SECURITIES AND EXCHANGE COMMISSION

Washington, D.C. 20549

FORM 8-K

CURRENT REPORT

Pursuant to Section 13 OR 15(d) of The Securities Exchange Act of 1934

 

Date of Report (Date of earliest event reported): October 30, 2025

 

RED ROBIN GOURMET BURGERS, INC.

(Exact name of registrant as specified in its charter)

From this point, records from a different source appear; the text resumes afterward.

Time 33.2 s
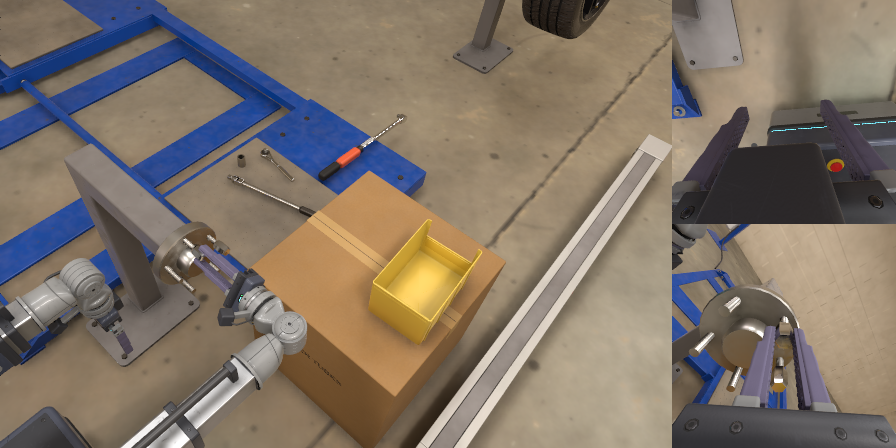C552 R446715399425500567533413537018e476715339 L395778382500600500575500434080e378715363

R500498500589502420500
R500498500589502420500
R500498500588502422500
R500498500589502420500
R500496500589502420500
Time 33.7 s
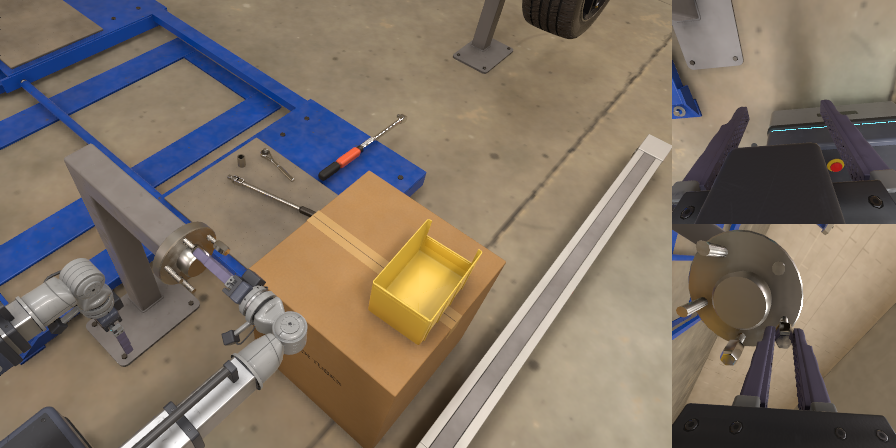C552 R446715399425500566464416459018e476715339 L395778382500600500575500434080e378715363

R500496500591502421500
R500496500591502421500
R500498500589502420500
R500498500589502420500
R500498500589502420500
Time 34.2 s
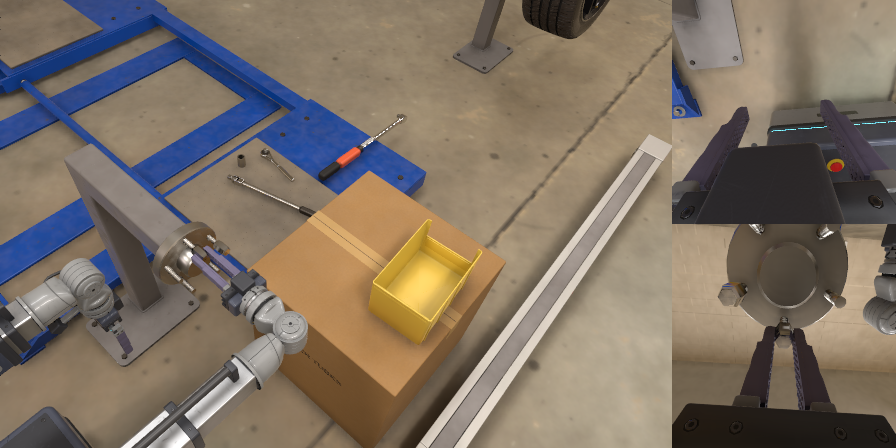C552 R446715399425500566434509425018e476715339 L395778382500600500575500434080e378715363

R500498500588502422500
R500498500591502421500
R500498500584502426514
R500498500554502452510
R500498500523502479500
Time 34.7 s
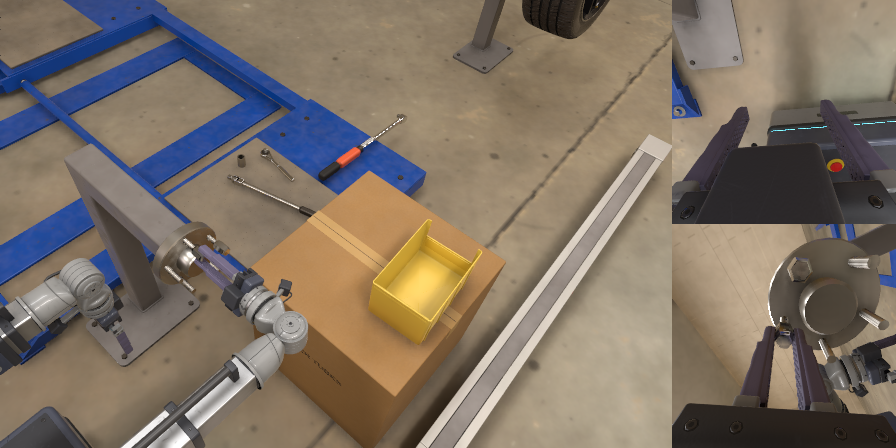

Delaware 001-34851 84-1573084

(State or other jurisdiction of

incorporation)

(Commission File Number)

(IRS Employer

Identification Number)

 

10000 E. Geddes Avenue, Suite 500

Englewood, Colorado

80112
(Address of principal executive offices) (Zip Code)

 

(303) 846-6000

(Registrant’s telephone number, including area code)

 

Not Applicable

(Former name or former address, if changed since last report)

 

 

 

Check the appropriate box below if the Form 8-K filing is intended to simultaneously satisfy the filing obligation of the registrant under any of the following provisions:

Written communications pursuant to Rule 425 under the Securities Act (17 CFR 230.425)
Soliciting material pursuant to Rule 14a-12 under the Exchange Act (17 CFR 240.14a-12)
Pre-commencement communications pursuant to Rule 14d-2(b) under the Exchange Act (17 CFR 240.14d-2(b))
Pre-commencement communications pursuant to Rule 13e-4(c) under the Exchange Act (17 CFR 240.13e-4(c))

Securities registered pursuant to Section 12(b) of the Act:

Title of each class

 

Trading
symbol

 

Name of each exchange on which

registered

Common Stock, $0.001 par value   RRGB   Nasdaq (Global Select Market)

 

Indicate by check mark whether the registrant is an emerging growth company as defined in Rule 405 of the Securities Act of 1933 (§230.405 of this chapter) or Rule 12b-2 of the Securities Exchange Act of 1934 (§240.12b-2 of this chapter).

 

Emerging growth company 

 

If an emerging growth company, indicate by check mark if the registrant has elected not to use the extended transition period for complying with any new or revised financial accounting standards provided pursuant to Section 13(a) of the Exchange Act. 

 

   

 

 

ITEM 2.02Results of Operations and Financial Condition

On November 5, 2025, Red Robin Gourmet Burgers, Inc. issued a press release describing selected preliminary unaudited financial results for the third fiscal quarter of 2025. The preliminary results are subject to adjustment and finalization by the Company. A copy of this press release is attached hereto as Exhibit 99.1 and is incorporated herein by reference.

The information in this Item 2.02, including the information set forth in Exhibit 99.1, shall not be deemed "filed" for purposes of Section 18 of the Securities Exchange Act of 1934, as amended (the "Exchange Act"), or otherwise subject to the liabilities of that section, nor shall it be deemed incorporated by reference in any filing under the Securities Act of 1933, as amended, or the Exchange Act, regardless of any general incorporation language in such filing, except as shall be expressly set forth by specific reference in such filing.

 

ITEM 5.02Departure of Directors or Certain Officers; Election of Directors; Appointment of Certain Officers; Compensatory Arrangements of Certain Officers.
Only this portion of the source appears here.